Burke's playful special effects start with "candied bacon on a clothesline." This rosemary-crowned construct suspends four thick strips that your server will briefly torch tableside and then cut with scissors. One bite or two will do unless your diet has gone totally keto.

Pastrami-smoked salmon carpaccio arrives draped on a savory "everything" waffle. It's as flavorful as it is clever. The refreshing tuna-and-salmon parfait is a little turret, with creme fraiche and couple of gaufrette potato chips. Chilled jumbo shrimp float in a gazpacho vinaigrette, tartly and soupily updating the shrimp cocktail.

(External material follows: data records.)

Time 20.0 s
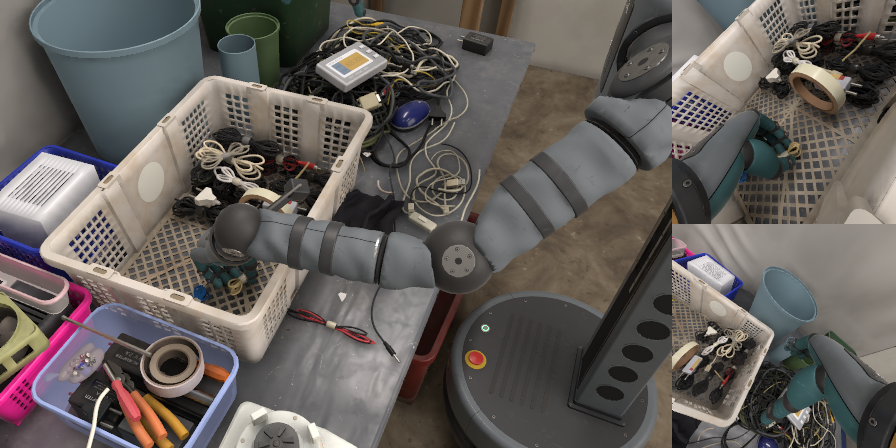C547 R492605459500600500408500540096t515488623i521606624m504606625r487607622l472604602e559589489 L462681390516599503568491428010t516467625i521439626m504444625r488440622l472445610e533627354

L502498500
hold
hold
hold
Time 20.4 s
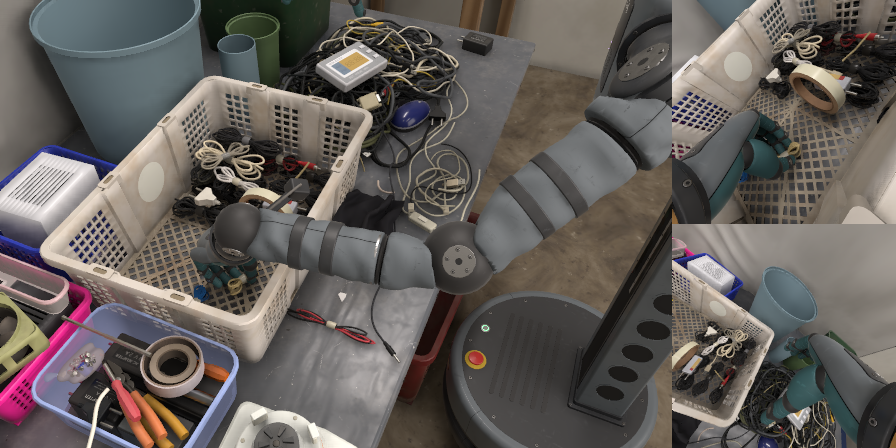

But "surf-and-turf dumplings," two of beef and two of shellfish, are bland. Likewise, the pretzel-crusted crabcake, with rods of charred pretzel encasing a not-very-crabby center. Instead, try the iceberg wedge, done with brisket rather than more bacon; or the updated Cobb, headlining lobster.

In the "salt brick beef"  box, bone-in rib eye, tender and well-seasoned, easily stands out. The porterhouse for two, while cooked to order, is surprisingly dull, even with Bearnaise aioli or peppercorn sauce. Roast duck: very dry. So consider the fancifully presented, slow-roasted chicken.

Burke's "angry style" lobster, a vertical show that would fit on a "Game of Thrones" set, is deftly done and definitely fired up with enough chilies. A 2-pounder also may be ordered butter-poached. Nori-crusted tuna benefits from a miso vinaigrette and an undercurrent of sesame-soy.

Onion rings are forgettable except for their appearance, stacked like a tower around a knife. Creamed spinach has the texture and appeal of refined baby food. Go for the garlic spinach and broccoli.

Ricotta doughnuts are fun, akin to cinnamon-sugar-coated golf balls that you may fill with a bourbon ganache, raspberry-rum jam, or a Grand Marnier cream. Burke's cheesecake "lollipop tree," blooming with Heath bar and other flavors, makes a bold entrance via a treelike metal stand, but looks better than it tastes. The baked Alaska, flamed tableside, is closer to burned than toasted. Coconut-banana cream pie is as boring as it is big. Afterward, you receive some soft chocolate chip cookies to go.

Fine-tuning continues daily at this theatrical restaurant. While it does, take all with, well, a grain of salt.